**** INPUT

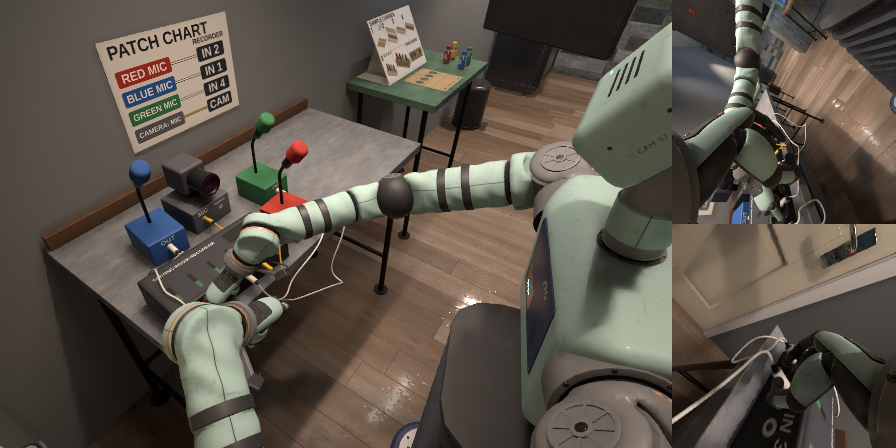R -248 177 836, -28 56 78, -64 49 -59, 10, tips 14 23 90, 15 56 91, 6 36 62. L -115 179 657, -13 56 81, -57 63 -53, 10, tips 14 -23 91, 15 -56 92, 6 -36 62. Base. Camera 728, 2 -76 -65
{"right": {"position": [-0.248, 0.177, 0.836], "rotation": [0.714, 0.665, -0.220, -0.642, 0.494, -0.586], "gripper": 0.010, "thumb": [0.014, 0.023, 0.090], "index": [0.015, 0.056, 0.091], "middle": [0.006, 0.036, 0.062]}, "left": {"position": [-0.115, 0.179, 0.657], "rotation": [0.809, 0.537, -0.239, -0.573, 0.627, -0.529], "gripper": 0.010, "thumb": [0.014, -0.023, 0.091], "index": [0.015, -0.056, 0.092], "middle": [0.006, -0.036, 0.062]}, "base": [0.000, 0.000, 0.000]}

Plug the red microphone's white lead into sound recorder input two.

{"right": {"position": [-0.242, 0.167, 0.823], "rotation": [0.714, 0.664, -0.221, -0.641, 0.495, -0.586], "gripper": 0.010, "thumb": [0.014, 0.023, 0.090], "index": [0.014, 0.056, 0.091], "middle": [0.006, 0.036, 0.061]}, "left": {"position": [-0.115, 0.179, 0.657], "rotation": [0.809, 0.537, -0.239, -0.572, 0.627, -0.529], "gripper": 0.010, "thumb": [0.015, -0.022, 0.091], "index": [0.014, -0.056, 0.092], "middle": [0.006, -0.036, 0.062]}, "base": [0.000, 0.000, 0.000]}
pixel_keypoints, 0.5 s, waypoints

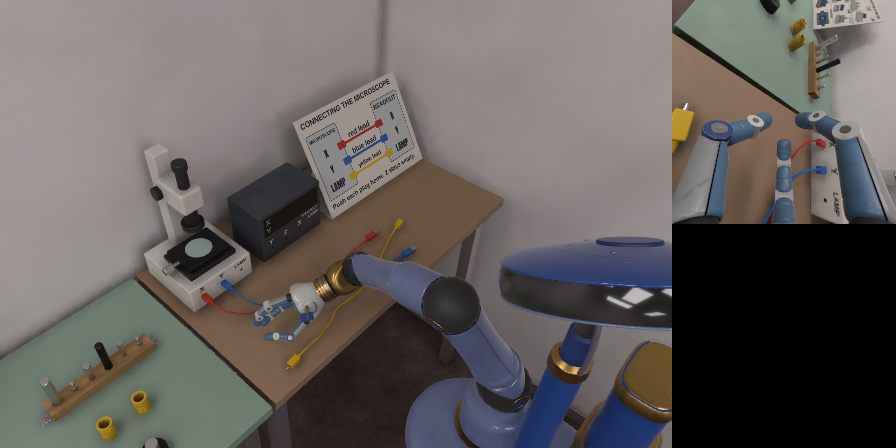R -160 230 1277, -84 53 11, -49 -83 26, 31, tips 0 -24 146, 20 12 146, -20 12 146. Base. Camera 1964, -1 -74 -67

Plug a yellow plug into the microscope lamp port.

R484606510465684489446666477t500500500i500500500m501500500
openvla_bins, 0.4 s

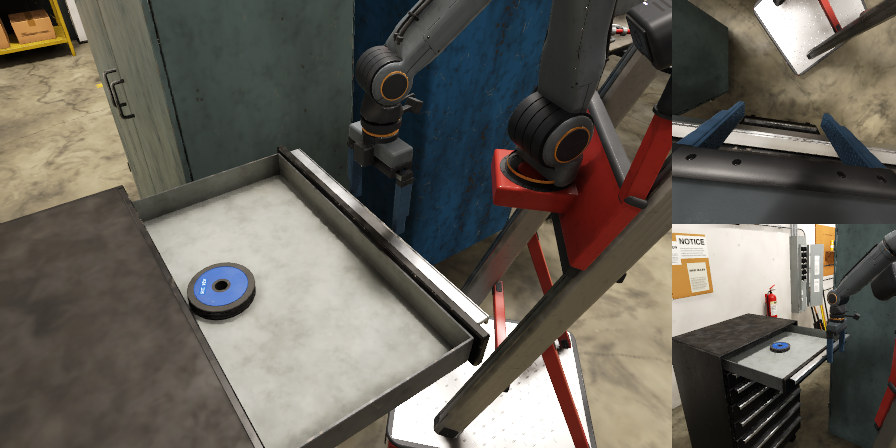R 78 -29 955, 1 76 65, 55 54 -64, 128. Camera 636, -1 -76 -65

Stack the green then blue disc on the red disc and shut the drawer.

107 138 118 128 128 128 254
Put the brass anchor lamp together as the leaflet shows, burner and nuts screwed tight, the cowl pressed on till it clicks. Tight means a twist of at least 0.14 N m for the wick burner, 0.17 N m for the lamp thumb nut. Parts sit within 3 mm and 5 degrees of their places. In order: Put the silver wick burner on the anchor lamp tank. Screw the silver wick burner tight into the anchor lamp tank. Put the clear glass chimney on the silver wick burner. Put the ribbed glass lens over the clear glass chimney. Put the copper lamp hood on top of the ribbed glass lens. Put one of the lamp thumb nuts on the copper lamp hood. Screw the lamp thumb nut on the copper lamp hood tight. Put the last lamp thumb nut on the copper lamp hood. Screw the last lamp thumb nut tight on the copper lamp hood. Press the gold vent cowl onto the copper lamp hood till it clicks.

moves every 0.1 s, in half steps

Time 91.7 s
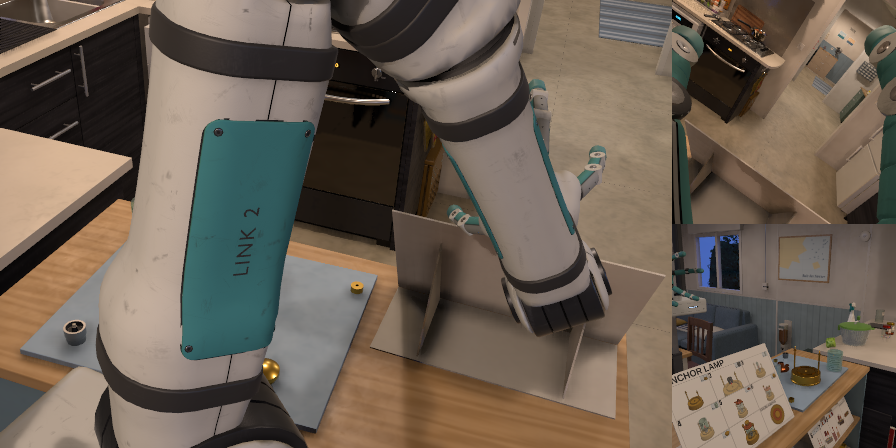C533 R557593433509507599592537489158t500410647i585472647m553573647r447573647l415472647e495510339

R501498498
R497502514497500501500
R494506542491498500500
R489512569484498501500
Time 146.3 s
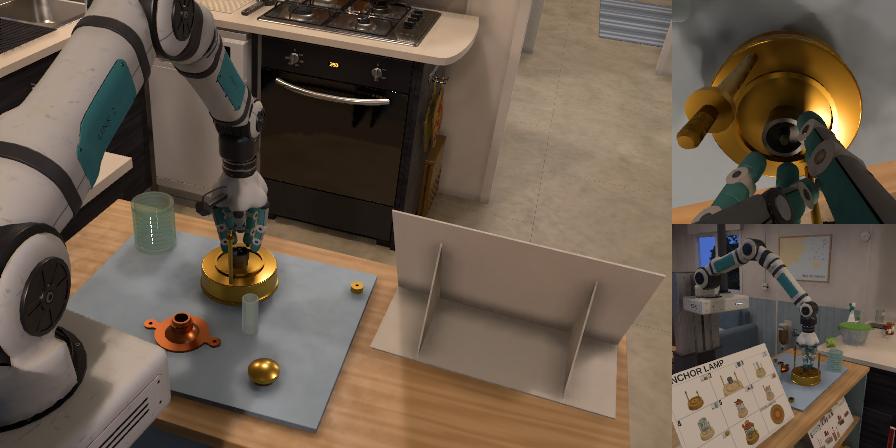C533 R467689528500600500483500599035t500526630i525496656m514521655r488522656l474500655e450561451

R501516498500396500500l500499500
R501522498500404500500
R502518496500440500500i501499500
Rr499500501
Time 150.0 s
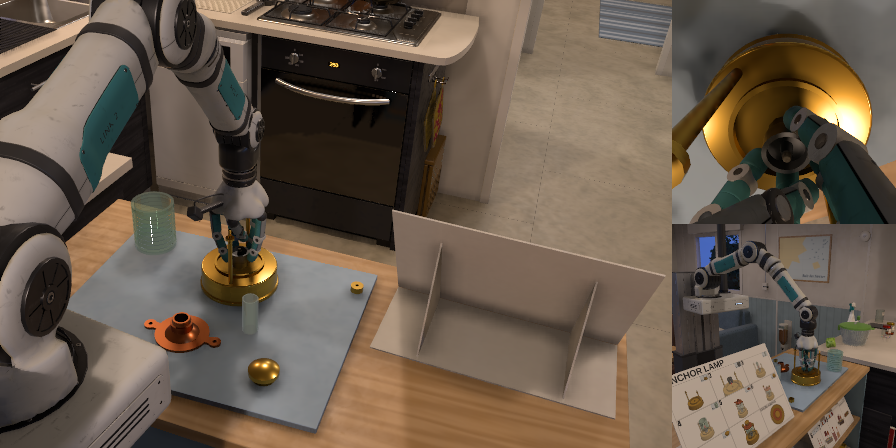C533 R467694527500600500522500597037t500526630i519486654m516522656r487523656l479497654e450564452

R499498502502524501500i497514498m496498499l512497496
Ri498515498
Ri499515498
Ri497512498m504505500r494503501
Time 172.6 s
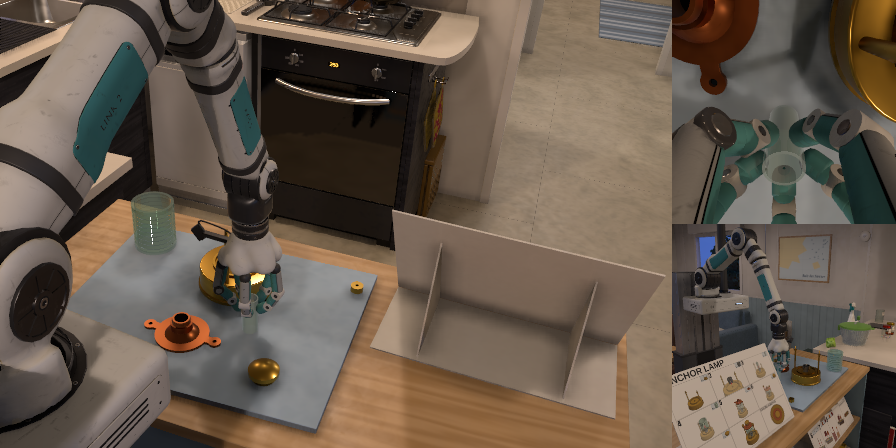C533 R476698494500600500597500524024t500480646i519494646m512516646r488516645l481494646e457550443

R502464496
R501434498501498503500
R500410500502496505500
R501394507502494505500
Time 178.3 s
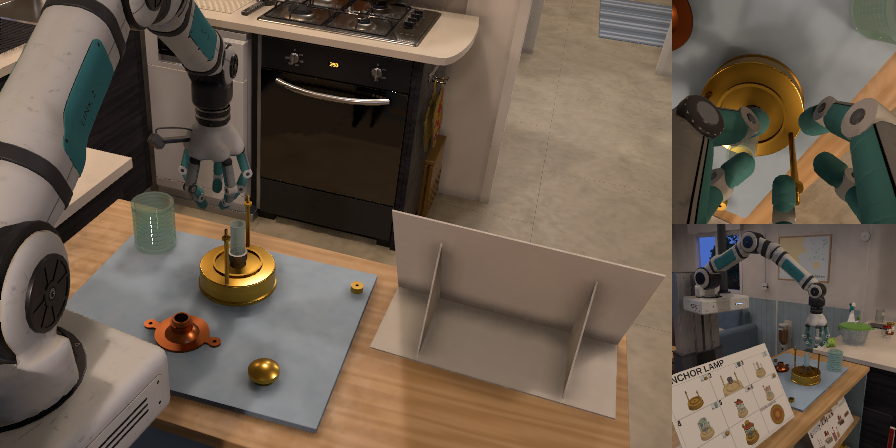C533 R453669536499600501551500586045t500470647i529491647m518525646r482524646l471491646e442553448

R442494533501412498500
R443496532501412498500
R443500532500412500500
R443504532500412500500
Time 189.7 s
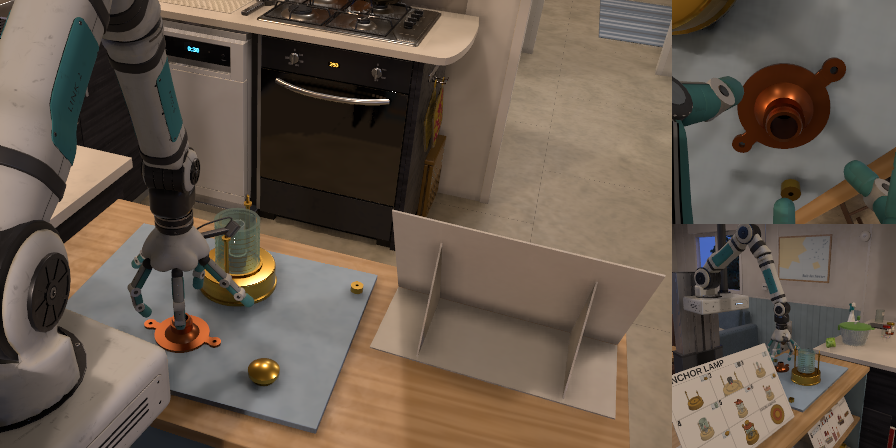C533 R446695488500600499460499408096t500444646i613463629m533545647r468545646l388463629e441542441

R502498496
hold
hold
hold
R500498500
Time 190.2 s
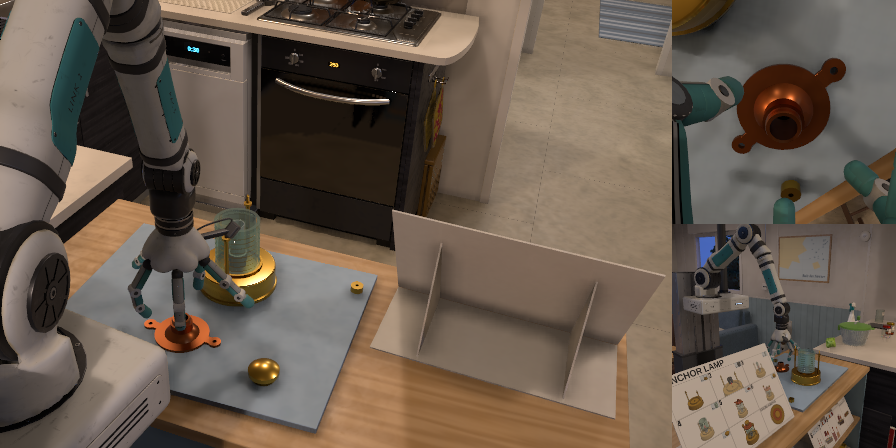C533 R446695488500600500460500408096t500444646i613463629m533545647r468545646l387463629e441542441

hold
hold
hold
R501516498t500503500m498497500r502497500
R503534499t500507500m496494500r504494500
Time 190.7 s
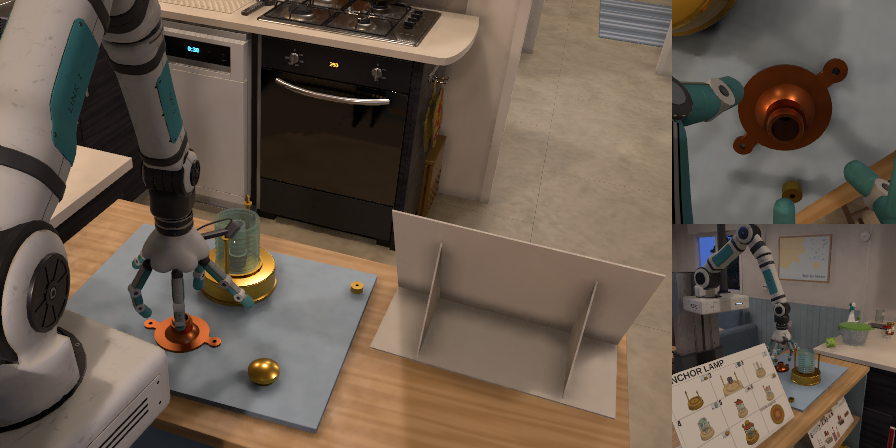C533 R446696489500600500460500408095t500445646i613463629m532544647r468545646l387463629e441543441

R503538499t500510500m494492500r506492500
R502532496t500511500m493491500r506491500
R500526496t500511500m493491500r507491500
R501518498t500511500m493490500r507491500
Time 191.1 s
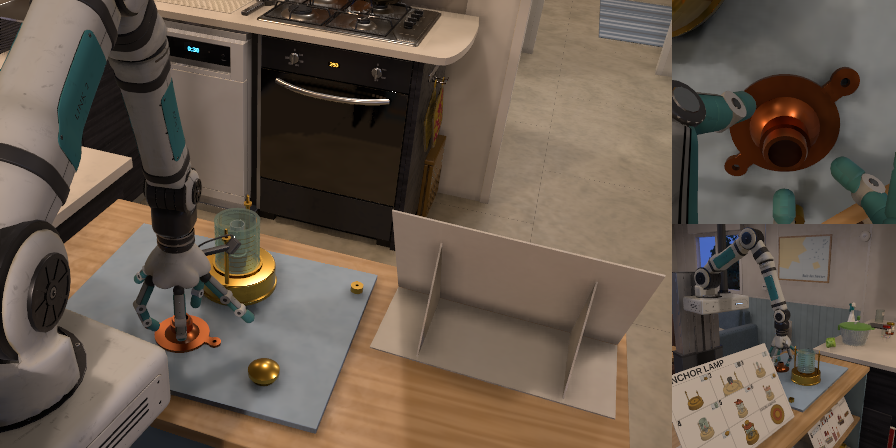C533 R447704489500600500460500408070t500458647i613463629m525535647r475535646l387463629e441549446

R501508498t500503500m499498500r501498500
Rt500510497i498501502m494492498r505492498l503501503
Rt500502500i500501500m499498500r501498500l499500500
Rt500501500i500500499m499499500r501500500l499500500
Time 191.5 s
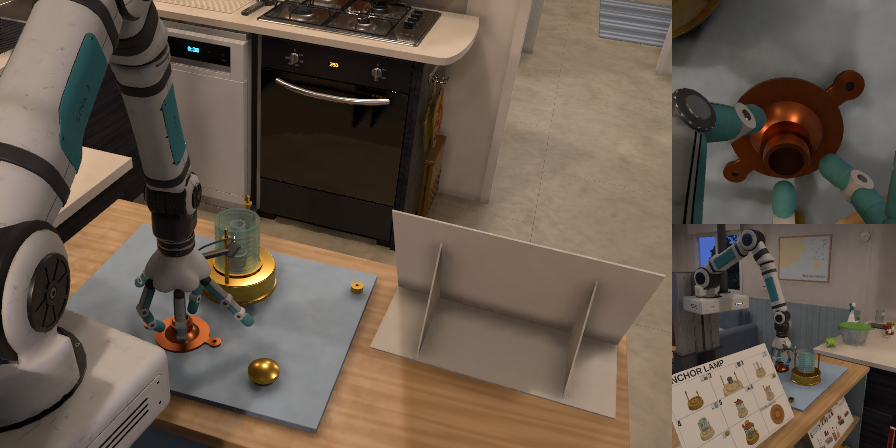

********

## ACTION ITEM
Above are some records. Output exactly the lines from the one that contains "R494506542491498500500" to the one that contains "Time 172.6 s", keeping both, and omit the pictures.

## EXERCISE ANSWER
R494506542491498500500
R489512569484498501500
Time 146.3 s
C533 R467689528500600500483500599035t500526630i525496656m514521655r488522656l474500655e450561451

R501516498500396500500l500499500
R501522498500404500500
R502518496500440500500i501499500
Rr499500501
Time 150.0 s
C533 R467694527500600500522500597037t500526630i519486654m516522656r487523656l479497654e450564452

R499498502502524501500i497514498m496498499l512497496
Ri498515498
Ri499515498
Ri497512498m504505500r494503501
Time 172.6 s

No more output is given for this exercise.